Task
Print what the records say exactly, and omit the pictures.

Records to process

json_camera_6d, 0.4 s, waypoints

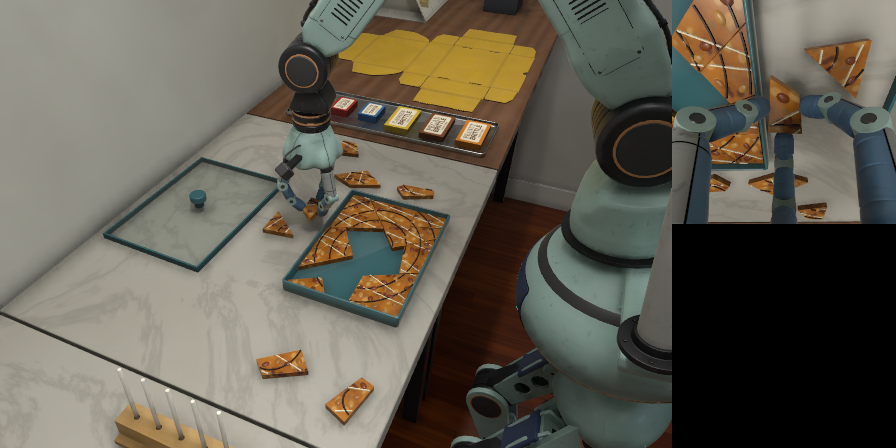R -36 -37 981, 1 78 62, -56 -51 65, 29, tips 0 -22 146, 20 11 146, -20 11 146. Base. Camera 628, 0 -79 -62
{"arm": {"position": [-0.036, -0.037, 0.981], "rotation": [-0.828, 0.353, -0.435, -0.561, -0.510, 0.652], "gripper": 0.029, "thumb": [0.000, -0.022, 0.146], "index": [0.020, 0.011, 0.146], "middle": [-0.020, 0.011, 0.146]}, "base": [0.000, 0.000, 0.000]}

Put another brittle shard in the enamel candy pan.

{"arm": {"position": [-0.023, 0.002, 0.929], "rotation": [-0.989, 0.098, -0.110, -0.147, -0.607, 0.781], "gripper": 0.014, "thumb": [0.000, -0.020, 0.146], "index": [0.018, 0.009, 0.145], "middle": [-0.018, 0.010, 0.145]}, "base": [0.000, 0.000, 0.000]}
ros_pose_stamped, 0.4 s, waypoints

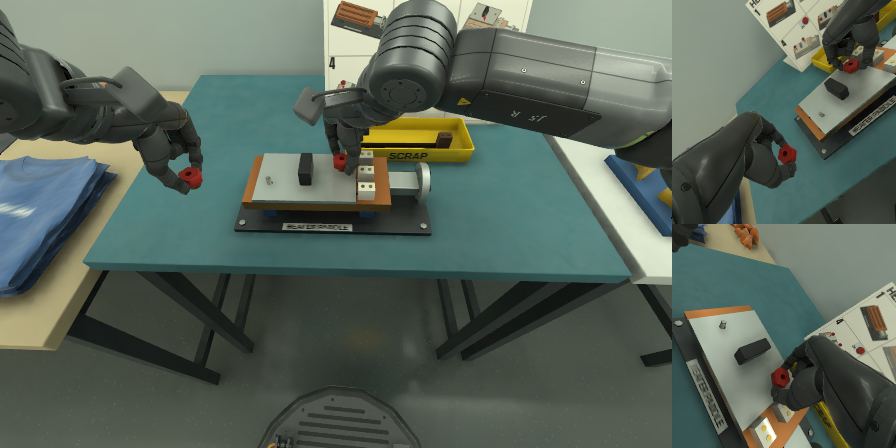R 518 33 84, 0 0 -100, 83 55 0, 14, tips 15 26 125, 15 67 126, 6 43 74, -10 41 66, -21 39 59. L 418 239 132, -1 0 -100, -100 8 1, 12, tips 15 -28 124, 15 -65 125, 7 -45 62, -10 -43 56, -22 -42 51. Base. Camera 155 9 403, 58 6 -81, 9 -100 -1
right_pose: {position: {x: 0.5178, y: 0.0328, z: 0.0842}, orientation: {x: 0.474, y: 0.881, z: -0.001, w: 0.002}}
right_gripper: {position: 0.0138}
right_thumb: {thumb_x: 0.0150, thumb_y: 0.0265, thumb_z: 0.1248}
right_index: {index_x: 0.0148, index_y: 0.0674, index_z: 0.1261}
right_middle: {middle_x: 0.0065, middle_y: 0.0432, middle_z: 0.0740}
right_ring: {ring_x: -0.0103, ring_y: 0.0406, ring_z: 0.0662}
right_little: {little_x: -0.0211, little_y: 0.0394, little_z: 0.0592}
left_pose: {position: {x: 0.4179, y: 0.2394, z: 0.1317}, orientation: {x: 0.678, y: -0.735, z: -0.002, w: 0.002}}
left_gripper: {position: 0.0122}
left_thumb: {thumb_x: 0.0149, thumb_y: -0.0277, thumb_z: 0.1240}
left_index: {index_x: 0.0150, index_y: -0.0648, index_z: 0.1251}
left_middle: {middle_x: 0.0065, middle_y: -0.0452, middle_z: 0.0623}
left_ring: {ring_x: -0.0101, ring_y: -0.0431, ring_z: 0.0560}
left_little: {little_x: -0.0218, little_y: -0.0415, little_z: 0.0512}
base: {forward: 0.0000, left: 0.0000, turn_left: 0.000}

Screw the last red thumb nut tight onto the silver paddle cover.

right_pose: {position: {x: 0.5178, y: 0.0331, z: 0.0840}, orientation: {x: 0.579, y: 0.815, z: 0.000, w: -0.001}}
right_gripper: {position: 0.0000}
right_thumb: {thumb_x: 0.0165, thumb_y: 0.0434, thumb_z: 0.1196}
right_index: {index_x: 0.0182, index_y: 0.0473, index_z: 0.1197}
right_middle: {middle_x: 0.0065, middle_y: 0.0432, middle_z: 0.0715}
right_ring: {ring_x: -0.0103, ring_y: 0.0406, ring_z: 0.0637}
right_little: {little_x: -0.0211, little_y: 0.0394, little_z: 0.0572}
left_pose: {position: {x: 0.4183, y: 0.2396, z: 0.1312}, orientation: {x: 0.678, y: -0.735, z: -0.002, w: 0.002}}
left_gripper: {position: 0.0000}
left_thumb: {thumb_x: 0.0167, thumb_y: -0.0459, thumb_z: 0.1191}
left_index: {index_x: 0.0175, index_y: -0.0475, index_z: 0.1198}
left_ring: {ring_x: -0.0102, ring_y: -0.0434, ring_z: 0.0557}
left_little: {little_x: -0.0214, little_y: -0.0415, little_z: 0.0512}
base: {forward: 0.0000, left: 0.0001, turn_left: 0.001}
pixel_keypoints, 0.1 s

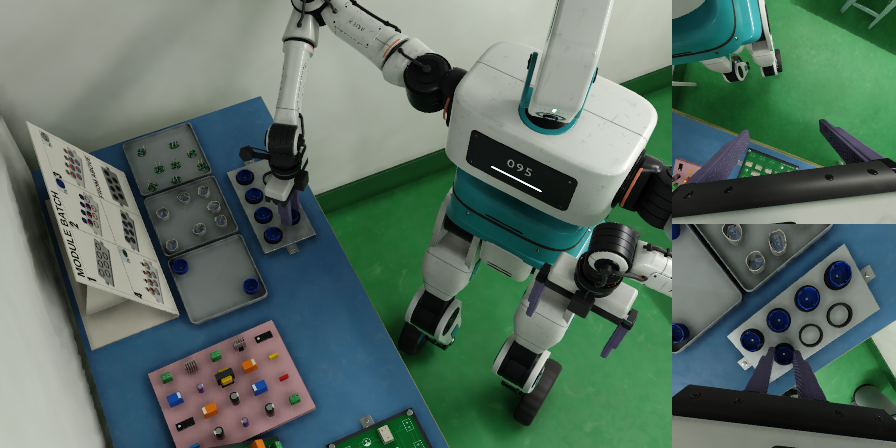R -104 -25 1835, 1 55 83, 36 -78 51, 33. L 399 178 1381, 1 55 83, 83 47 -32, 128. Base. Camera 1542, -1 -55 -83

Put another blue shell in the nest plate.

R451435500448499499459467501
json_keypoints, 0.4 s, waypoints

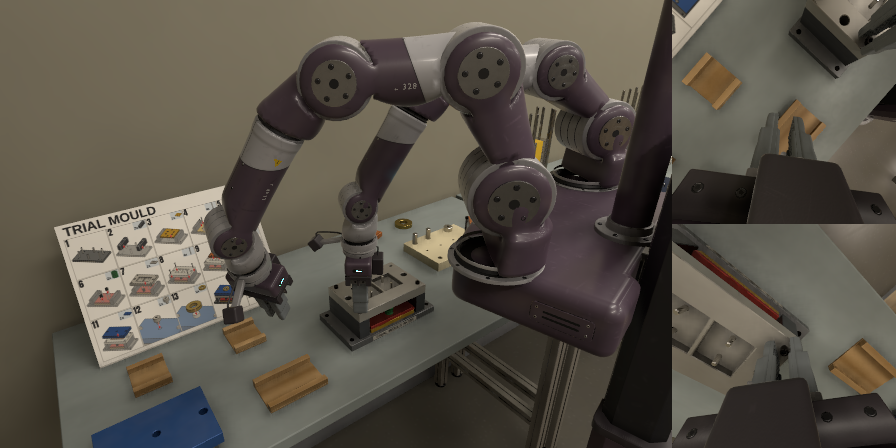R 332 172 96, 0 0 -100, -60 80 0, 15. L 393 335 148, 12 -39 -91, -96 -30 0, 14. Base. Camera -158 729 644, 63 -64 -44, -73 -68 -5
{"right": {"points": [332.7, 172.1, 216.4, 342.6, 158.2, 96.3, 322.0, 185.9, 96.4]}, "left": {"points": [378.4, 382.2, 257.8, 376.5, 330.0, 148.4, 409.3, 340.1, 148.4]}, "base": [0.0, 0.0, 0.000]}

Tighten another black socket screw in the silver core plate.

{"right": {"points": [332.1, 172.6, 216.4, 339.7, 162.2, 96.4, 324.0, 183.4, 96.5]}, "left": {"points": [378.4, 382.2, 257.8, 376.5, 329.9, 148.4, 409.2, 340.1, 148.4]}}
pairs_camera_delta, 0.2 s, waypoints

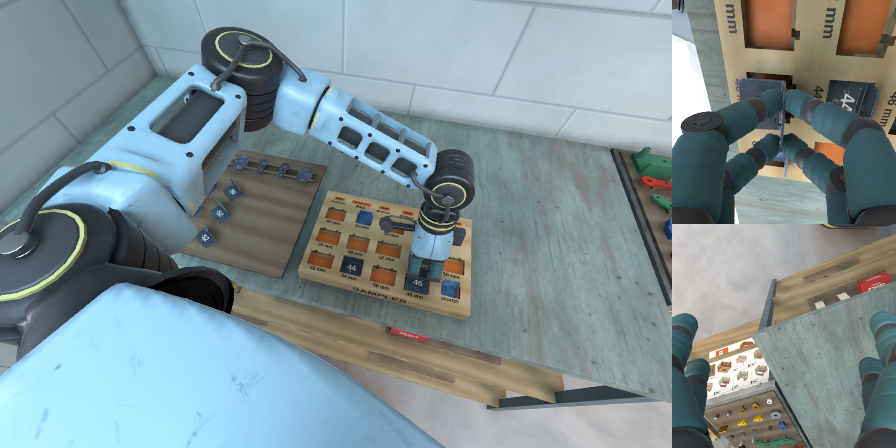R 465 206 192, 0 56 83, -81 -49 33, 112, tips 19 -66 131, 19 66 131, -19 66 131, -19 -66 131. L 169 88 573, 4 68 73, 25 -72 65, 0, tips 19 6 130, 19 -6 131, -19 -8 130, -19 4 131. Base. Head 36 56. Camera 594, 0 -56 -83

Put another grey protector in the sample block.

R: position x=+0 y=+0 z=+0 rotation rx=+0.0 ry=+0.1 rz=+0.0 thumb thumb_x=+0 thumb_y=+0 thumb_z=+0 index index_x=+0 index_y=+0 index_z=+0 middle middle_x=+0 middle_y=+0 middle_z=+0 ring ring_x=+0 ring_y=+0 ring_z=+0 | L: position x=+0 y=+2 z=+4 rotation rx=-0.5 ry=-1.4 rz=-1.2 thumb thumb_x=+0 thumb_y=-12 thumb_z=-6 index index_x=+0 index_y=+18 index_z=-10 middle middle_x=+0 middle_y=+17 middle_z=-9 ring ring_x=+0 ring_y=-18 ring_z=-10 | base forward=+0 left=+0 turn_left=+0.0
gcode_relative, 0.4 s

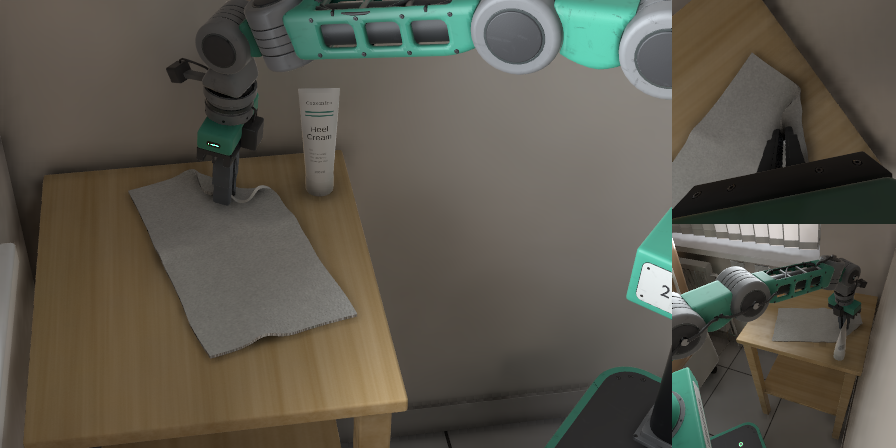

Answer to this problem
json_camera_6d, 0.4 s, waypoints

R -36 -37 981, 1 78 62, -56 -51 65, 29, tips 0 -22 146, 20 11 146, -20 11 146. Base. Camera 628, 0 -79 -62
{"arm": {"position": [-0.036, -0.037, 0.981], "rotation": [-0.828, 0.353, -0.435, -0.561, -0.510, 0.652], "gripper": 0.029, "thumb": [0.000, -0.022, 0.146], "index": [0.020, 0.011, 0.146], "middle": [-0.020, 0.011, 0.146]}, "base": [0.000, 0.000, 0.000]}

Put another brittle shard in the enamel candy pan.

{"arm": {"position": [-0.023, 0.002, 0.929], "rotation": [-0.989, 0.098, -0.110, -0.147, -0.607, 0.781], "gripper": 0.014, "thumb": [0.000, -0.020, 0.146], "index": [0.018, 0.009, 0.145], "middle": [-0.018, 0.010, 0.145]}, "base": [0.000, 0.000, 0.000]}
ros_pose_stamped, 0.4 s, waypoints

R 518 33 84, 0 0 -100, 83 55 0, 14, tips 15 26 125, 15 67 126, 6 43 74, -10 41 66, -21 39 59. L 418 239 132, -1 0 -100, -100 8 1, 12, tips 15 -28 124, 15 -65 125, 7 -45 62, -10 -43 56, -22 -42 51. Base. Camera 155 9 403, 58 6 -81, 9 -100 -1
right_pose: {position: {x: 0.5178, y: 0.0328, z: 0.0842}, orientation: {x: 0.474, y: 0.881, z: -0.001, w: 0.002}}
right_gripper: {position: 0.0138}
right_thumb: {thumb_x: 0.0150, thumb_y: 0.0265, thumb_z: 0.1248}
right_index: {index_x: 0.0148, index_y: 0.0674, index_z: 0.1261}
right_middle: {middle_x: 0.0065, middle_y: 0.0432, middle_z: 0.0740}
right_ring: {ring_x: -0.0103, ring_y: 0.0406, ring_z: 0.0662}
right_little: {little_x: -0.0211, little_y: 0.0394, little_z: 0.0592}
left_pose: {position: {x: 0.4179, y: 0.2394, z: 0.1317}, orientation: {x: 0.678, y: -0.735, z: -0.002, w: 0.002}}
left_gripper: {position: 0.0122}
left_thumb: {thumb_x: 0.0149, thumb_y: -0.0277, thumb_z: 0.1240}
left_index: {index_x: 0.0150, index_y: -0.0648, index_z: 0.1251}
left_middle: {middle_x: 0.0065, middle_y: -0.0452, middle_z: 0.0623}
left_ring: {ring_x: -0.0101, ring_y: -0.0431, ring_z: 0.0560}
left_little: {little_x: -0.0218, little_y: -0.0415, little_z: 0.0512}
base: {forward: 0.0000, left: 0.0000, turn_left: 0.000}

Screw the last red thumb nut tight onto the silver paddle cover.

right_pose: {position: {x: 0.5178, y: 0.0331, z: 0.0840}, orientation: {x: 0.579, y: 0.815, z: 0.000, w: -0.001}}
right_gripper: {position: 0.0000}
right_thumb: {thumb_x: 0.0165, thumb_y: 0.0434, thumb_z: 0.1196}
right_index: {index_x: 0.0182, index_y: 0.0473, index_z: 0.1197}
right_middle: {middle_x: 0.0065, middle_y: 0.0432, middle_z: 0.0715}
right_ring: {ring_x: -0.0103, ring_y: 0.0406, ring_z: 0.0637}
right_little: {little_x: -0.0211, little_y: 0.0394, little_z: 0.0572}
left_pose: {position: {x: 0.4183, y: 0.2396, z: 0.1312}, orientation: {x: 0.678, y: -0.735, z: -0.002, w: 0.002}}
left_gripper: {position: 0.0000}
left_thumb: {thumb_x: 0.0167, thumb_y: -0.0459, thumb_z: 0.1191}
left_index: {index_x: 0.0175, index_y: -0.0475, index_z: 0.1198}
left_ring: {ring_x: -0.0102, ring_y: -0.0434, ring_z: 0.0557}
left_little: {little_x: -0.0214, little_y: -0.0415, little_z: 0.0512}
base: {forward: 0.0000, left: 0.0001, turn_left: 0.001}
pixel_keypoints, 0.1 s

R -104 -25 1835, 1 55 83, 36 -78 51, 33. L 399 178 1381, 1 55 83, 83 47 -32, 128. Base. Camera 1542, -1 -55 -83

Put another blue shell in the nest plate.

R451435500448499499459467501
json_keypoints, 0.4 s, waypoints

R 332 172 96, 0 0 -100, -60 80 0, 15. L 393 335 148, 12 -39 -91, -96 -30 0, 14. Base. Camera -158 729 644, 63 -64 -44, -73 -68 -5
{"right": {"points": [332.7, 172.1, 216.4, 342.6, 158.2, 96.3, 322.0, 185.9, 96.4]}, "left": {"points": [378.4, 382.2, 257.8, 376.5, 330.0, 148.4, 409.3, 340.1, 148.4]}, "base": [0.0, 0.0, 0.000]}

Tighten another black socket screw in the silver core plate.

{"right": {"points": [332.1, 172.6, 216.4, 339.7, 162.2, 96.4, 324.0, 183.4, 96.5]}, "left": {"points": [378.4, 382.2, 257.8, 376.5, 329.9, 148.4, 409.2, 340.1, 148.4]}}
pairs_camera_delta, 0.2 s, waypoints

R 465 206 192, 0 56 83, -81 -49 33, 112, tips 19 -66 131, 19 66 131, -19 66 131, -19 -66 131. L 169 88 573, 4 68 73, 25 -72 65, 0, tips 19 6 130, 19 -6 131, -19 -8 130, -19 4 131. Base. Head 36 56. Camera 594, 0 -56 -83

Put another grey protector in the sample block.

R: position x=+0 y=+0 z=+0 rotation rx=+0.0 ry=+0.1 rz=+0.0 thumb thumb_x=+0 thumb_y=+0 thumb_z=+0 index index_x=+0 index_y=+0 index_z=+0 middle middle_x=+0 middle_y=+0 middle_z=+0 ring ring_x=+0 ring_y=+0 ring_z=+0 | L: position x=+0 y=+2 z=+4 rotation rx=-0.5 ry=-1.4 rz=-1.2 thumb thumb_x=+0 thumb_y=-12 thumb_z=-6 index index_x=+0 index_y=+18 index_z=-10 middle middle_x=+0 middle_y=+17 middle_z=-9 ring ring_x=+0 ring_y=-18 ring_z=-10 | base forward=+0 left=+0 turn_left=+0.0
gcode_relative, 0.4 s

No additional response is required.